Single-port, laparoscopic, needle-assisted, inguinal hernia repair (LNAR) in children intends to reduce surgical trauma and enables contralateral assessment and closure of contralateral patent processus vaginalis if necessary. The aim of the present study was to demonstrate that laparoscopic inguinal repair can be performed safely and cost-effectively in a developing country where laparoscopy is not yet commonly used. In this single-center study, we included all children undergoing LNAR between January 2017 and December 2018. Intraoperative and postoperative complications and hospital costs were assessed. We performed 148 hernia repair operations in 117 children (age range 1 month to 15 years). Mean operative time was 20.8 ± 9.4 minutes. Mean length of hospital stay amounted to 10 ± 7.6 hours, with 77.7% of patients discharged within 6 hours. No intraoperative complications occurred in any patient.
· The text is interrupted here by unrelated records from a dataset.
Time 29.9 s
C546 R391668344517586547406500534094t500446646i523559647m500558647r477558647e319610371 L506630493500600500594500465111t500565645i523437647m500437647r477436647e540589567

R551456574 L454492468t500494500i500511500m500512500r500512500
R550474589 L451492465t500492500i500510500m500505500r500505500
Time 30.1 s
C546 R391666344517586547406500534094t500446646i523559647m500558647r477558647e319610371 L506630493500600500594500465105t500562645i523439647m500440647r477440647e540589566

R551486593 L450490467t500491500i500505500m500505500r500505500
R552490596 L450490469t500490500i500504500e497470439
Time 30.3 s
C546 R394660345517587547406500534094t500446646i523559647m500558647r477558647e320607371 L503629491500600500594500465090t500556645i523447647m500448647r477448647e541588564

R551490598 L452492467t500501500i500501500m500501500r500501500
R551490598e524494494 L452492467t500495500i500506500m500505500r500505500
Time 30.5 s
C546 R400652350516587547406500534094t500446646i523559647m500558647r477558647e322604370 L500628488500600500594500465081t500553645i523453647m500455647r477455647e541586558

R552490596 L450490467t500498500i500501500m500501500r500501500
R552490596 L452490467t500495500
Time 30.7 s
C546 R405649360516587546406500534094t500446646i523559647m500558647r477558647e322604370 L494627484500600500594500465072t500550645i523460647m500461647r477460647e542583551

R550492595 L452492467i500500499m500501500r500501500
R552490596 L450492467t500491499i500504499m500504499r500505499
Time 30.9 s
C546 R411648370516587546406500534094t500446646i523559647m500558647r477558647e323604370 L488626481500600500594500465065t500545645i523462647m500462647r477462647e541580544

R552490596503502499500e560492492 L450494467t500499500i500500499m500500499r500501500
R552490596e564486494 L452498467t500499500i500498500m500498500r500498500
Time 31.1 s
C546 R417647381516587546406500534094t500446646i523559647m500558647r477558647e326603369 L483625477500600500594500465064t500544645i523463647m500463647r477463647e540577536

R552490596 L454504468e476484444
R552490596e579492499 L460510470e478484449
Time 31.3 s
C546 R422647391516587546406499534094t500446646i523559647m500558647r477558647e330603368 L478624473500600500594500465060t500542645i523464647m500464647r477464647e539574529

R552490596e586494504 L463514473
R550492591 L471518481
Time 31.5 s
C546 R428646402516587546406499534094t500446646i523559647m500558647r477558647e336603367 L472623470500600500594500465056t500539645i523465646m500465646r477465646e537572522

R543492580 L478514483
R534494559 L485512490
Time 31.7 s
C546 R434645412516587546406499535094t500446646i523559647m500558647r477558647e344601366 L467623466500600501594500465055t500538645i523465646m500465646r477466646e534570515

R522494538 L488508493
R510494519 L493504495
Complications occurred in six (5.1%) patients. Three (2.5%) patients experienced residual hydrocele, two (1.4%) patients suffered wound site seroma, and one (0.67%) patient experienced recurrent inguinal hernia 6 months after the initial repair. All complications occurred during the first year of the study period. Likewise, operative time ( < .0001) as well as duration of hospital stay ( < .0001) was significantly shorter in the second year. Total costs for complete treatment were below USD 80 per patient, which is comparable with the costs associated with open herniotomy at the same institution. Single-port LNAR and hydrocele repair in children were established safely and cost-effectively in a developing country. Nevertheless, the procedure was associated with a steep learning curve.

摘要

单孔腹腔镜辅助腹股沟疝修补术(LNAR)旨在减少手术创伤,并能在必要时对对侧未闭鞘状突进行评估和关闭。本研究旨在证明在尚未广泛应用腹腔镜的发展中国家,腹腔镜腹股沟疝修补术是安全且具有成本效益的。 在这项单中心研究中,我们纳入了 2017 年 1 月至 2018 年 12 月期间所有接受 LNAR 的儿童。评估了术中及术后并发症和住院费用。 我们对 117 例儿童(年龄 1 个月至 15 岁)进行了 148 例疝修补术。平均手术时间为 20.8±9.4 分钟。平均住院时间为 10±7.6 小时,77.7%的患者在 6 小时内出院。没有患者发生术中并发症。有 6 例(5.1%)患者发生并发症。3 例(2.5%)患者发生残余鞘膜积液,2 例(1.4%)患者发生伤口部位血清肿,1 例(0.67%)患者在初次修复后 6 个月复发腹股沟疝。所有并发症均发生在研究期间的第一年。同样,第二年的手术时间( < .0001)和住院时间( < .0001)明显缩短。每位患者的总治疗费用低于 80 美元,与同一机构行开放疝切开术相关的费用相当。 在发展中国家,儿童单孔 LNAR 和鞘膜积液修复术安全且具有成本效益。然而,该手术与陡峭的学习曲线相关。